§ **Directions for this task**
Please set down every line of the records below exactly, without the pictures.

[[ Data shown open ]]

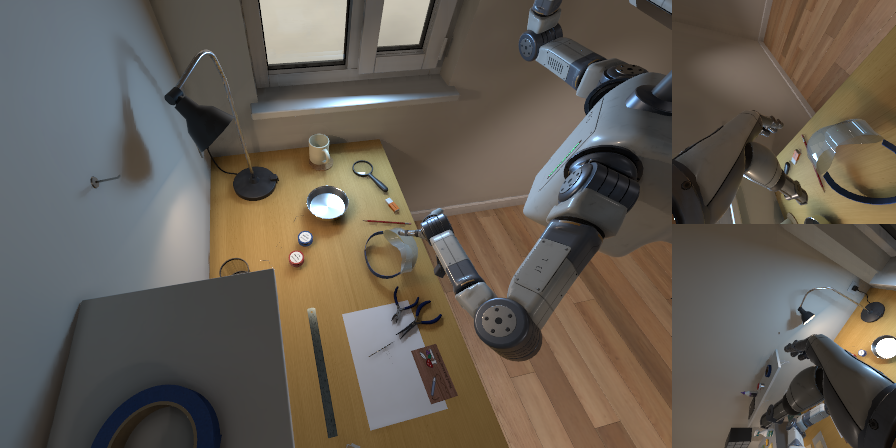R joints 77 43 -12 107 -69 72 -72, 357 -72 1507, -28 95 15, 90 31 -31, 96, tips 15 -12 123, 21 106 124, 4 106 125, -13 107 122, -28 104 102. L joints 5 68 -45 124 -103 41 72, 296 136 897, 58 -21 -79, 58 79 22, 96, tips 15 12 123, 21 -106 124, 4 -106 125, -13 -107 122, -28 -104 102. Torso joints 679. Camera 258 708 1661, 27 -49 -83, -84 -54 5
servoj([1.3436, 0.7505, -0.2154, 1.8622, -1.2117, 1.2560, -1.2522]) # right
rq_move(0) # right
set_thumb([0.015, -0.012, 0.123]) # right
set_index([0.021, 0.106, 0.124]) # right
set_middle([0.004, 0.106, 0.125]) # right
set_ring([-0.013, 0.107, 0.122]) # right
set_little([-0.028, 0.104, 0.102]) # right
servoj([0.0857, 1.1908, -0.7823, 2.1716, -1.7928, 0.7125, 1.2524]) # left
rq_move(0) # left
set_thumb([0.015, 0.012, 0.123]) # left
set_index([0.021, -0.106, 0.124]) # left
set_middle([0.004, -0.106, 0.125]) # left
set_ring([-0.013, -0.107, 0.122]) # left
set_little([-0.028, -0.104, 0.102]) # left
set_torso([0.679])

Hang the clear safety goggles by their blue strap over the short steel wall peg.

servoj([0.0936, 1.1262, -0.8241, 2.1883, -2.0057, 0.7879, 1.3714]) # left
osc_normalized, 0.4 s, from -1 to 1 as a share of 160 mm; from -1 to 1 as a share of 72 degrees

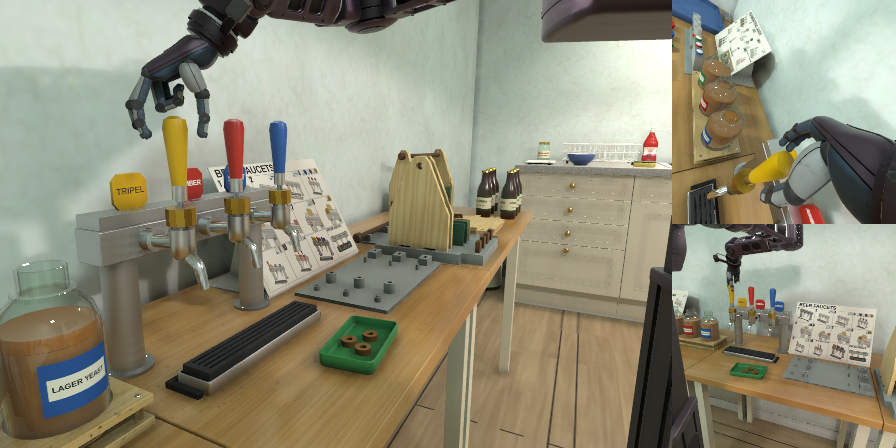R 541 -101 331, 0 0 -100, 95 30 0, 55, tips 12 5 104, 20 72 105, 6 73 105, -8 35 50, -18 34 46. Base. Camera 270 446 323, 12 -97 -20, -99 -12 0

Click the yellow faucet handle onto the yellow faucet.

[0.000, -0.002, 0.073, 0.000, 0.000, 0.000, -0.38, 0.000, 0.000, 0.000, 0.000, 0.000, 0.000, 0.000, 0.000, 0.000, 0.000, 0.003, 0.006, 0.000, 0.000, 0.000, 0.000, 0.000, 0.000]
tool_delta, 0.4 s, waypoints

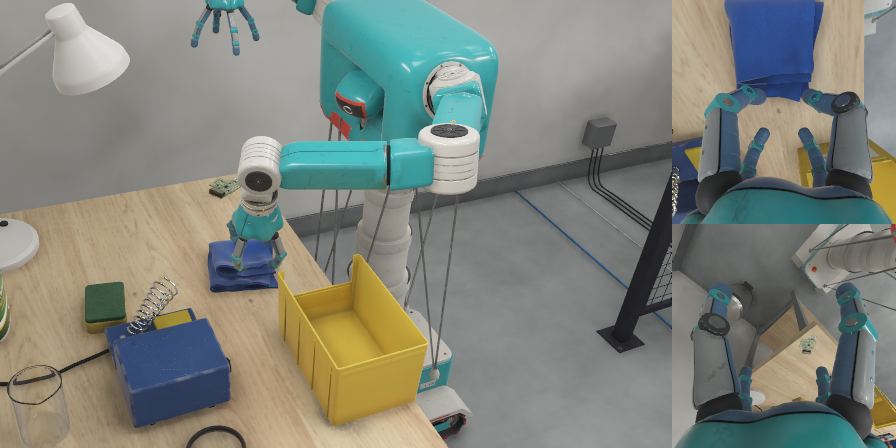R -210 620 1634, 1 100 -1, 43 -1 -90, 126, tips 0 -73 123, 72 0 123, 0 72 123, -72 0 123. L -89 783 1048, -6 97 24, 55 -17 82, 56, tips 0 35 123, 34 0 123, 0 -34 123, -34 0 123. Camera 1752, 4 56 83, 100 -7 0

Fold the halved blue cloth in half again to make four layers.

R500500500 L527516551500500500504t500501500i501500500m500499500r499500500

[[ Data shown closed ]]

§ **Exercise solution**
R joints 77 43 -12 107 -69 72 -72, 357 -72 1507, -28 95 15, 90 31 -31, 96, tips 15 -12 123, 21 106 124, 4 106 125, -13 107 122, -28 104 102. L joints 5 68 -45 124 -103 41 72, 296 136 897, 58 -21 -79, 58 79 22, 96, tips 15 12 123, 21 -106 124, 4 -106 125, -13 -107 122, -28 -104 102. Torso joints 679. Camera 258 708 1661, 27 -49 -83, -84 -54 5
servoj([1.3436, 0.7505, -0.2154, 1.8622, -1.2117, 1.2560, -1.2522]) # right
rq_move(0) # right
set_thumb([0.015, -0.012, 0.123]) # right
set_index([0.021, 0.106, 0.124]) # right
set_middle([0.004, 0.106, 0.125]) # right
set_ring([-0.013, 0.107, 0.122]) # right
set_little([-0.028, 0.104, 0.102]) # right
servoj([0.0857, 1.1908, -0.7823, 2.1716, -1.7928, 0.7125, 1.2524]) # left
rq_move(0) # left
set_thumb([0.015, 0.012, 0.123]) # left
set_index([0.021, -0.106, 0.124]) # left
set_middle([0.004, -0.106, 0.125]) # left
set_ring([-0.013, -0.107, 0.122]) # left
set_little([-0.028, -0.104, 0.102]) # left
set_torso([0.679])

Hang the clear safety goggles by their blue strap over the short steel wall peg.

servoj([0.0936, 1.1262, -0.8241, 2.1883, -2.0057, 0.7879, 1.3714]) # left
osc_normalized, 0.4 s, from -1 to 1 as a share of 160 mm; from -1 to 1 as a share of 72 degrees

R 541 -101 331, 0 0 -100, 95 30 0, 55, tips 12 5 104, 20 72 105, 6 73 105, -8 35 50, -18 34 46. Base. Camera 270 446 323, 12 -97 -20, -99 -12 0

Click the yellow faucet handle onto the yellow faucet.

[0.000, -0.002, 0.073, 0.000, 0.000, 0.000, -0.38, 0.000, 0.000, 0.000, 0.000, 0.000, 0.000, 0.000, 0.000, 0.000, 0.000, 0.003, 0.006, 0.000, 0.000, 0.000, 0.000, 0.000, 0.000]
tool_delta, 0.4 s, waypoints

R -210 620 1634, 1 100 -1, 43 -1 -90, 126, tips 0 -73 123, 72 0 123, 0 72 123, -72 0 123. L -89 783 1048, -6 97 24, 55 -17 82, 56, tips 0 35 123, 34 0 123, 0 -34 123, -34 0 123. Camera 1752, 4 56 83, 100 -7 0

Fold the halved blue cloth in half again to make four layers.

R500500500 L527516551500500500504t500501500i501500500m500499500r499500500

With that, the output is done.